伽达默尔的独特之处在于他改变了读者在整个艺术活动中的地位:即作品的意义实现没有读者的主动参与是不可能的。意义就不单纯地在于作品,而是作品与读者的融合。伽达默尔之前的读者理论大多是被动接受的读者论,意义已被作者嵌入作品之中,读者只是通过努力把作品的愿意实现出来。伽达默尔的读者则是一种拥有“前见”的读者,这种读者可以扩大、更改自己的前见,但却不能没有前见。前见是一切理解的基础,是读者在理解之前向作品开放的倾向性,这样,读者通过解读所得到的就不是作品的原意,而是视域融合的结果。因此,这样的读者就不是被动接受的,而是参与到作品的存在中的。

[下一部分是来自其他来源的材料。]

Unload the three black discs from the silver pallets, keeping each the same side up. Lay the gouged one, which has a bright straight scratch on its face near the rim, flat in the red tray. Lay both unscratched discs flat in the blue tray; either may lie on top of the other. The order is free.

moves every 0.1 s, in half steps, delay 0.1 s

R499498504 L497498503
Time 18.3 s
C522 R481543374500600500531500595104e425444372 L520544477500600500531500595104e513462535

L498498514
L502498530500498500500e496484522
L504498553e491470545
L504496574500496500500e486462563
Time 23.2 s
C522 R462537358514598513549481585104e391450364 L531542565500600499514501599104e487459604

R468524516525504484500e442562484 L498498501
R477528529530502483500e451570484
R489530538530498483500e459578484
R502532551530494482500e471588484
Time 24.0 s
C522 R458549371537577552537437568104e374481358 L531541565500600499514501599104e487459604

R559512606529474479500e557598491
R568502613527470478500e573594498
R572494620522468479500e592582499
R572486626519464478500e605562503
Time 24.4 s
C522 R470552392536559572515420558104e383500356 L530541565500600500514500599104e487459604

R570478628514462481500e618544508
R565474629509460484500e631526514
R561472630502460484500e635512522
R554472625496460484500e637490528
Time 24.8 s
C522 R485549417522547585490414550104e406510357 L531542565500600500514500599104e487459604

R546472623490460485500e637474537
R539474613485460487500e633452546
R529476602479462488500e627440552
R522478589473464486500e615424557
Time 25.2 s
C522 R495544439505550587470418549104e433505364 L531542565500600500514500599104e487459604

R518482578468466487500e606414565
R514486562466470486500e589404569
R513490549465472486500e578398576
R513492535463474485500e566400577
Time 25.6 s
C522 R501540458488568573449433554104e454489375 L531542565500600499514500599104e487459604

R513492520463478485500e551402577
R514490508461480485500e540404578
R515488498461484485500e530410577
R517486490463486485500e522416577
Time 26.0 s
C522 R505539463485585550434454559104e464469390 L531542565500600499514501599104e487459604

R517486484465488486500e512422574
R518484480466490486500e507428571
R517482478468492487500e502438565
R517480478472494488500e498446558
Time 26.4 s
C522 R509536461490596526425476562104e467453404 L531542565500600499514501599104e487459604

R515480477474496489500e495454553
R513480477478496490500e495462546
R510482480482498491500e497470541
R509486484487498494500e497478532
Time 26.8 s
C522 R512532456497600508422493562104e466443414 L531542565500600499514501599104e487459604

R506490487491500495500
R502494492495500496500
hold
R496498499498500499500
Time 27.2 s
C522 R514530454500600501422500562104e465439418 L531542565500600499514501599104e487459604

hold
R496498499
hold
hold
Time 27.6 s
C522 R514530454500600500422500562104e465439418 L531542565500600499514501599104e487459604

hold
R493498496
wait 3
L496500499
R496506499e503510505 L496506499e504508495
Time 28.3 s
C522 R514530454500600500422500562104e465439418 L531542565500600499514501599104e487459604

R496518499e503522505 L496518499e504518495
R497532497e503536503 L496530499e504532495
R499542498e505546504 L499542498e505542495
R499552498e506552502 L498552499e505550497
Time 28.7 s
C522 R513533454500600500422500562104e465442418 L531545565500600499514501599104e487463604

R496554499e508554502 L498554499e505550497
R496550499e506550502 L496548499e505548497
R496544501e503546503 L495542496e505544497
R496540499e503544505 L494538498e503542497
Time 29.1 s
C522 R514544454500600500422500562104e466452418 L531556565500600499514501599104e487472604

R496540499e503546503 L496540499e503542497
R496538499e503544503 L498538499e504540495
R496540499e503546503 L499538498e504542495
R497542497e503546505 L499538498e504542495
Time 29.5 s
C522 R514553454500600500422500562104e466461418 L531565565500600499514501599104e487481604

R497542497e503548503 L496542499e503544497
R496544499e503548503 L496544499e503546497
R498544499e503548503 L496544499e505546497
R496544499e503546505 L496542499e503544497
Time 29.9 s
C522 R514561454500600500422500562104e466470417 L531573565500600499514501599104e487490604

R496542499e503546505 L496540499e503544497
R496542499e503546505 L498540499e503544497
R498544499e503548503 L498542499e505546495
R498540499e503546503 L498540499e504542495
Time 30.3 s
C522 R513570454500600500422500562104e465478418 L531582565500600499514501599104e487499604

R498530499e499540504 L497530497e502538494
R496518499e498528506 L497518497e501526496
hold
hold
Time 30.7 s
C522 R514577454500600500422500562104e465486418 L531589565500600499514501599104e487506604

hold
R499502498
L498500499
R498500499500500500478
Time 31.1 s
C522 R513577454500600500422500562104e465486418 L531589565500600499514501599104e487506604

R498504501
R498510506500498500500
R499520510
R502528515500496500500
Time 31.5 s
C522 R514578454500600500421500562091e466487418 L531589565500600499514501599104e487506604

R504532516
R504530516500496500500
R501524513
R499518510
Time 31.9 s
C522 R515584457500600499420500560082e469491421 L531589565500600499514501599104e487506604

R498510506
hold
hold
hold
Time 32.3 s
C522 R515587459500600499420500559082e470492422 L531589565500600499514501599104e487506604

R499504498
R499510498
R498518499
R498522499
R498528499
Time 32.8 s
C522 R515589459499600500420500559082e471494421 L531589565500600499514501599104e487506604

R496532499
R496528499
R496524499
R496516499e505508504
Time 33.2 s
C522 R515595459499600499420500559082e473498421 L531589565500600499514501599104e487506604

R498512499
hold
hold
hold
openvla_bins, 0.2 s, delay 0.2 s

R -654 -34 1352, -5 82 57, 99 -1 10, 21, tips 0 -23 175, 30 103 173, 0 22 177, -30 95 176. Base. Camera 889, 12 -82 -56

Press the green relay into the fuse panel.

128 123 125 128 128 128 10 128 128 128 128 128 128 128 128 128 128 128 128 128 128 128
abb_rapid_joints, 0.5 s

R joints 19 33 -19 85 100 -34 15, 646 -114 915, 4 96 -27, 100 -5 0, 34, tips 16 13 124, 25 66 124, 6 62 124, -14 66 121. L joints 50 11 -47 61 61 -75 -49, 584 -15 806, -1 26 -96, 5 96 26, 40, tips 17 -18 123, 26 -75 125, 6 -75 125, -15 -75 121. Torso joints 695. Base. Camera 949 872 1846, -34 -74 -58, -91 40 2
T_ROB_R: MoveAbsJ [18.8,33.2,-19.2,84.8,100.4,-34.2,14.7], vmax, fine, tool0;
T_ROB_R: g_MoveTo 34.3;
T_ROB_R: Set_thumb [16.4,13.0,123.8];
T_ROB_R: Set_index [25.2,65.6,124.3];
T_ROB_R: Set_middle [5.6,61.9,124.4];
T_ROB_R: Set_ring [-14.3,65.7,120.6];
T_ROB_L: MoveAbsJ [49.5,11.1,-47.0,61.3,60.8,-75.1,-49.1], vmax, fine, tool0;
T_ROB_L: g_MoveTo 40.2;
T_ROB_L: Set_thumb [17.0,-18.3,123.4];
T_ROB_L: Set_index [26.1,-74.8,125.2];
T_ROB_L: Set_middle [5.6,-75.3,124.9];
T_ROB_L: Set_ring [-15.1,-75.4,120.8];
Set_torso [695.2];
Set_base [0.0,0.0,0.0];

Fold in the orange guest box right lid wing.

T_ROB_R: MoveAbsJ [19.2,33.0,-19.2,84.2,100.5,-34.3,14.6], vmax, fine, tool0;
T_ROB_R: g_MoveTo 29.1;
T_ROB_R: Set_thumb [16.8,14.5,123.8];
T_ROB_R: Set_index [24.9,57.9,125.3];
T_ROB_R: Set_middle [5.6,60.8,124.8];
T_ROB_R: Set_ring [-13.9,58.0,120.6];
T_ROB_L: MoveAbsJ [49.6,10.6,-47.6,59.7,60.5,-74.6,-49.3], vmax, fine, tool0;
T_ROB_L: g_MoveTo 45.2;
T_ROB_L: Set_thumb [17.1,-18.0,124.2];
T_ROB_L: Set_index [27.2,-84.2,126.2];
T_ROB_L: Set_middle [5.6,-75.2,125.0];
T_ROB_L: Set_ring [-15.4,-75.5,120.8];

但是,我们仍不能因此就把伽达默尔的解释学美学机械地归纳入以读者为中心的思潮中,因为他的理论说到底,还是围绕作品的存在这一核心来建构的,读者因素仍然居于次要地位。

2.2 以作品为核心

伽达默尔认为,作品是时间性的在者,在其存在中不断地变迁,但变迁并不意味着作品的碎片化,而是作品在其变迁中不断地是其所是,不断地成为自身,于是,作品本身就是差异与同一的辩证综合;读者也是时间性的在者,读者在其阅读中是从前见出发、在视域融合中理解,因此理解必然是创造性的,但这种创造性决不是主观臆断、异想天开,而是要以“流传物内容本身”为尺度,让作品如其本然地显现,这样,读者便把理解的创造性与理解的规范性集于一身。作品与读者的关系也同样是辩证性的,没有作品,当然不会有读者;没有读者,作品也无法存在;作品与读者各以对方的存在为前提,两者是辩证统一的。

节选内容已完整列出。